In de voorstellen van de commissie Governance staat slechts dat de VNG in samenwerking met Raadslid.Nu en de Vereniging van Griffiers een orgaan voor deze groepen gaat ontwikkelen. Beide doelgroepen blijven welkom in de commissies. En er komen ook commissienetwerken.
Er valt een wereld te winnen aan betrokkenheid. Maar één van mijn raadsleden zat ooit in een VNG-commissie. Hoezeer ik mij verantwoordelijk voelde voor zijn ondersteuning, ik kon deze nauwelijks waarmaken. De materie was te specifiek. Door een beroep op ambtelijke bijstand en de welwillendheid van de gemeentesecretaris kwamen er annotaties bij de agenda’s en was er enige afstemming. Het raadslid koppelde zelfs terug over de belangwekkende punten die aan de orde waren. Geen idee of de meegebrachte deskundigheid en de inzet meerwaarde hadden. En of onze of alle gemeenten daarvan hebben geprofiteerd. Ingewikkeld was het organiseren wel.

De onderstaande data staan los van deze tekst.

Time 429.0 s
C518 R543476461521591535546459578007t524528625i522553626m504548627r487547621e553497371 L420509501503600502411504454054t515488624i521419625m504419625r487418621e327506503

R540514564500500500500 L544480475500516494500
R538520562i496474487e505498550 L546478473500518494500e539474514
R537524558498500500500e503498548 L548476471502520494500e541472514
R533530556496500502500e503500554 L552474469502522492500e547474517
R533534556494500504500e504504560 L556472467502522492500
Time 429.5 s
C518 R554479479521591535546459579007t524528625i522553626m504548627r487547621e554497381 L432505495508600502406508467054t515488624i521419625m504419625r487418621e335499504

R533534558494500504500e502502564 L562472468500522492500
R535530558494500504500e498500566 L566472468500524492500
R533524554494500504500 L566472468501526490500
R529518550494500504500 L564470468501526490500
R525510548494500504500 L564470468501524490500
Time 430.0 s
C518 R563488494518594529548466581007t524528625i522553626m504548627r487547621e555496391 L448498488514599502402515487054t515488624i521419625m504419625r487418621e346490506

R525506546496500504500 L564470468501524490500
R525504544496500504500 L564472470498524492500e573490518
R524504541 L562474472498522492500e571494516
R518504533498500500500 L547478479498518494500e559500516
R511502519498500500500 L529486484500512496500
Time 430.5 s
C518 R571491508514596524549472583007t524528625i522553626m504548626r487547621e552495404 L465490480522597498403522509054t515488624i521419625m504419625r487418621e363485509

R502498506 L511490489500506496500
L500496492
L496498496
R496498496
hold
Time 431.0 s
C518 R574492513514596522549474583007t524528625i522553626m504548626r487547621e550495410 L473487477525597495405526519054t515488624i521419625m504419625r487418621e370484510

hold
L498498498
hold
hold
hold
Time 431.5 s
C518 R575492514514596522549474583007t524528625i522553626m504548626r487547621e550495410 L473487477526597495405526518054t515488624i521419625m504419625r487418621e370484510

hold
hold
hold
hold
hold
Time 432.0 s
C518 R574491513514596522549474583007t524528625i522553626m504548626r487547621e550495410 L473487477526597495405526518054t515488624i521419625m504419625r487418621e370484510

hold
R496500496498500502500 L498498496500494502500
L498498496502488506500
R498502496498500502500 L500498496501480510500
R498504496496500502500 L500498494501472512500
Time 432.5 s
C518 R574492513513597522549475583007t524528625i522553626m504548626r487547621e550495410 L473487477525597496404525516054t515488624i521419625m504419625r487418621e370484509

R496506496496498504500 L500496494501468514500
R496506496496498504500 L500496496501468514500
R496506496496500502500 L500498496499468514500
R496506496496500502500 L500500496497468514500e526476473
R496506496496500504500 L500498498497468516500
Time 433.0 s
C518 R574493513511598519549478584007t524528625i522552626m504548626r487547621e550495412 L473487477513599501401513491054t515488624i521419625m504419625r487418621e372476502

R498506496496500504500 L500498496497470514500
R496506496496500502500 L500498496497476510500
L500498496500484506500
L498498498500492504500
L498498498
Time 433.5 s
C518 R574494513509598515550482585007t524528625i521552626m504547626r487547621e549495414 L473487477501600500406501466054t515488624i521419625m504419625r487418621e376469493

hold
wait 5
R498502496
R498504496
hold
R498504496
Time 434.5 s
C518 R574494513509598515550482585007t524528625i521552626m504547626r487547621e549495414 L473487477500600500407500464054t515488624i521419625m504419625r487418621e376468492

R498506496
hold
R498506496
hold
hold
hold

Zelfs het VNG-congres is voor veel raadsleden een brug te ver. In veel gemeenten is dat financieel niet haalbaar, einde verhaal. In mijn gemeente kan elk raadslid een keer in de vier jaar naar het congres. De belangstelling is echter gering. De kosten, dat het een hele dag duurt, te massaal is en dat je er door sommige burgemeesters en wethouders wordt weggekeken, schrikt raadsleden misschien af.
De commissie Governance heeft het over de kunst van relatieonderhoud. Een LAT-relatie zeker, denk ik. Het nieuwe orgaan moet zich kennelijk gaan richten ‘op vraagstukken die raadsleden en griffiers specifiek raken’. Geen idee welke dat zijn en waarom ze niet of in de eigen verenigingen of VNG-breed worden geadresseerd. Een status aparte leidt onbedoeld maar al snel tot marginalisering. Ik kan mij niet voorstellen dat, naast mogelijkheden als kennisdelen, netwerken, internetconsultatie en crouwdsourcing, er een nieuw orgaan moet komen. Maar los nog van de vorm, uiteindelijk gaat het om het principe. Is de VNG van ons allen? Wordt ieders kennis, ervaring en kijk gewaardeerd en ingezet? Het antwoord op die vraag mis ik vooralsnog.